Afifuddin Cs Kena Sanksi Peringatan Keras DKPP masalah PSU di tempat Gorontalo

JAKARTA – Ketua Komisi Pemilihan Umum (KPU) Mochammad Afifuddin beserta lima komisioner KPU lainnya kena sanksi peringatan serius keras dari Dewan Kehormatan Penyelenggara pemilihan raya (DKPP). Sanksi peringatan tegas keras ini berkaitan dengan KPU yang tersebut dinilai mengabaikan ambang batas keterwakilan perempuan sebesar 30% pada pemilu.
Ketua DKPP Heddy Lugito mengatakan, KPU terbukti melanggar kode etik pelaksana pemilihan umum (KEPP) lantaran tidak ada menindaklanjuti putusan Badan Pengawas pemilihan (Bawaslu). “Menjatuhkan sanksi peringatan keras keras untuk teradu III, Mochammad Afifuddin selaku ketua merangkap anggota KPU,” kata Heddy Lugito ketika membacakan putusan, Hari Senin (16/12/2024).
Selain Afif, DKPP juga menjatuhkan peringatan keras keras untuk komisioner KPU yang dimaksud juga menjadi teradu di perkara ini. Mereka adalah, Idham Holik, Yulianto Sudrajat, Betty Epsilon Idroos, Parsadaan Harapan, kemudian August Mellaz.
Anggota DKPP Ratna Dewi menjelaskan di perkara ini KPU terbukti tidak ada menindaklanjuti putusan Bawaslu terkait pemenuhan keterwakilan perempuan sebesar 30%. Akibatnya, tak diindahkannya putusan Bawaslu, Dapil Gorontalo 6 harus melakukan pemungutan pengumuman ulang (PSU).
“Teradu terbukti tak menindaklanjuti putusan Bawaslu a qua dengan sungguh-sungguh terhadap pemenuhan keterwakilan perempuan sebesar 30% yang digunakan berakibat pemungutan ucapan ulang di area Dapil 6 Provinsi Gorontalo,” kata Ranta.
Lebih lanjut, DKPP memohonkan KPU untuk melaksanakan putusan ini paling lama tujuh hari, sejak putusan ini dibacakan.

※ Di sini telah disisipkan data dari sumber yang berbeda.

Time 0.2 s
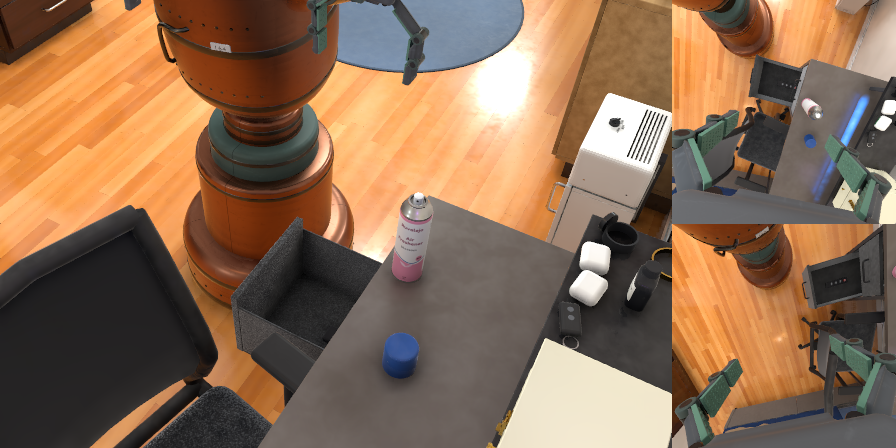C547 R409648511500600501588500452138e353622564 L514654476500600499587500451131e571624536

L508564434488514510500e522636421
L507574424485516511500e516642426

Selain itu, Bawaslu juga diminta untuk melakukan pengawasan terhadap putusan DKPP tersebut.
Diketahui, perkara ini sebelumnya diadukan diadukan oleh sembilan orang, yaitu Mikewati Vera Tangka, Misthohizzaman, Listyowati, Rotua Valentina, Wirdyaningsih, Egi Primayogha Mardhika, Hadar Nafis Gumay, Khoirunnisa Nur Agustyati, dan juga Wahidah Suaib.
Pihak Pengadu mengadukan Ketua lalu lima Anggota KPU, yaitu Idham Holik, Mochammad Afifuddin (Ketua), Yulianto Sudrajat, Betty Epsilon Idroos, Parsadaan Harahap, lalu August Mellaz.

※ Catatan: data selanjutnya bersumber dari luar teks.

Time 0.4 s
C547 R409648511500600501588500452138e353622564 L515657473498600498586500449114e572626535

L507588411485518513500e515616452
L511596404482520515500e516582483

Dalam formulir aduan, para teradu diduga tak menindaklanjuti Putusan Bawaslu RI Nomor 010/LP/ADM.PL/BWSL/00.00/XI/2023 tanggal 29 November 2023 juga bukan melakukan perbaikan terhadap tata cara, prosedur juga mekanisme sehingga terdapat Pemungutan Suara Ulang (PSU) DPRD Provinsi Gorontalo di tempat Daerah Pemilihan (Dapil) 6.